La cause Shafia doit porter sur la validité des éléments de preuve soumis par la Couronne et non pas sur la façon de réconcilier la charia et le droit canadien.
Le procès d’un couple et de leur fils originaires d’Afghanistan s’ouvre le 11 octobre à Kingston (Ontario). Ils sont accusés d’avoir tué les trois filles du couple et la première épouse du mari. Plusieurs observateurs ont avancé l’hypothèse qu’il s’agisse de crimes d’honneur. Point de Bascule profite de l’occasion pour rappeler quelques points concernant les crimes d’honneur.
La famille immédiate du meurtrier est généralement complice d’un crime d’honneur
Un des principaux critères qui sert à distinguer le crime d’honneur d’autres cas de meurtres d’épouse ou de fille par leur mari ou leur père est la complicité dont le meurtrier bénéficie généralement de la part de sa famille immédiate.
En août 2010, le magazine Marie-Claire est revenu sur le cas de Noor Almaleki, une jeune femme de 20 ans originaire d’Irak assassinée par son père en octobre 2009 aux États-Unis. L’article fait bien ressortir la collaboration de la mère qui aida le père à échapper à la police puis tenta de berner la police qui enquêtait sur le meurtre.
Marie-Claire : Honor Killings in America août 2010
Version française sur Point de Bascule : Un crime d’honneur américain 8 août 2010
Les manuels de charia consacrent l’immunité du père qui tue ses enfants
En droit islamique, les parents jouissent d’immunité pour le meurtre de leurs enfants. Voici des extraits provenant de deux manuels de charia (un sunnite et l’autre chiite) qui entérinent ce principe.
Umdat al-Salik (sunnite)
L’immunité des parents qui tuent leurs enfants est reconnue à l’article o1.2.4 de l’Umdat al-Salik
(Traduction PdeB) o1.2 Les personnes suivantes ne sont pas sujettes à des représailles :
1.Un enfant ou une personne démente, quelques soient les circonstances (…);
2.Un musulman qui tue un non-musulman;
3.Un juif ou chrétien vivant dans un État islamique qui tue un apostat de l’islam;
4.Un père ou une mère (ou leurs pères et leurs mères) qui tuent leurs descendants ou les descendants de leurs descendants.
5.(…)
Ahmad ibn Naqid al-Misri (1302 – 1367), Umdat al-Salik (Reliance of the Traveller – La dépendance du voyageur), Beltsville (Maryland), Amana Publications, 1994, pp. 583-584
Ce manuel de charia est endossé par plusieurs leaders musulmans contemporains, dont Tariq Ramadan dans son livre Radical Reform (New York, Oxford University Press, 2009, pp. 302-303) et par l’International Institute of Islamic Thought (IIIT). Mahmoud Ayoub et la Canadienne Ingrid Mattson font partie du Conseil des exégètes de l’IIIT. Ramadan et l’IIIT sont associés aux Frères Musulmans.

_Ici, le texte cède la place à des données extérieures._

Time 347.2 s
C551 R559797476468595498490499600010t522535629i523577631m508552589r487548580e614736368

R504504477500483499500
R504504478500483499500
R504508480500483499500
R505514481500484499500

Une reproduction de l’extrait du livre est disponible ICI.
L’Umdat al-Salik est disponible sur le site internet de l’Université de Waterloo.
A Clarification of Questions – Ayatollah Khomeini (chiite)

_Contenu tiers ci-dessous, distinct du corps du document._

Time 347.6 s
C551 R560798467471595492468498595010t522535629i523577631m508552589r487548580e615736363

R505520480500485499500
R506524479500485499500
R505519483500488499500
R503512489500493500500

À la section 2.3 d’une annexe (Appendix II) jointe à son ouvrage A Clarification of Questions, l’ayatollah Khomeini énumère une liste de personnes qui jouissent d’immunité pour leurs crimes :
(Traduction PdeB) Représailles (Ghasas)
2.Conditions pour l’exercice de représailles:
- (…);
- L’égalité dans la religion. Un musulman ne doit pas être l’objet de représailles s’il tue un infidèle, à moins que le musulman n’ait l’habitude de tuer les infidèles;
- Le tueur ne doit pas être le père de la personne tuée (ni son grand-père paternel);
- Raison et sagesse;
- Puberté;
- Qu’il ne mérite pas d’être tué d’après la religion, comme c’est le cas pour la légitime défense.
Ayatollah Khomeini (1902-1989), A Clarification of Questions, Westview Press, Boulder (Colorado), 1984, p. 429
Une reproduction de l’extrait du livre est disponible ICI.
Ibrahim Abu-Rabi qui dirigeait la chaire d’Études islamiques de l’Université de l’Alberta (Edmonton) jusqu’à sa mort récente était l’un des intellectuels influents associés aux Frères Musulmans en Amérique du Nord. En 2008, il endossa Khomeini en déclarant qu’à sa connaissance « la seule révolution islamique qui ait réussi a été menée par Khomeini, par l’Iran » (Libya Talk [Archives PdeB]).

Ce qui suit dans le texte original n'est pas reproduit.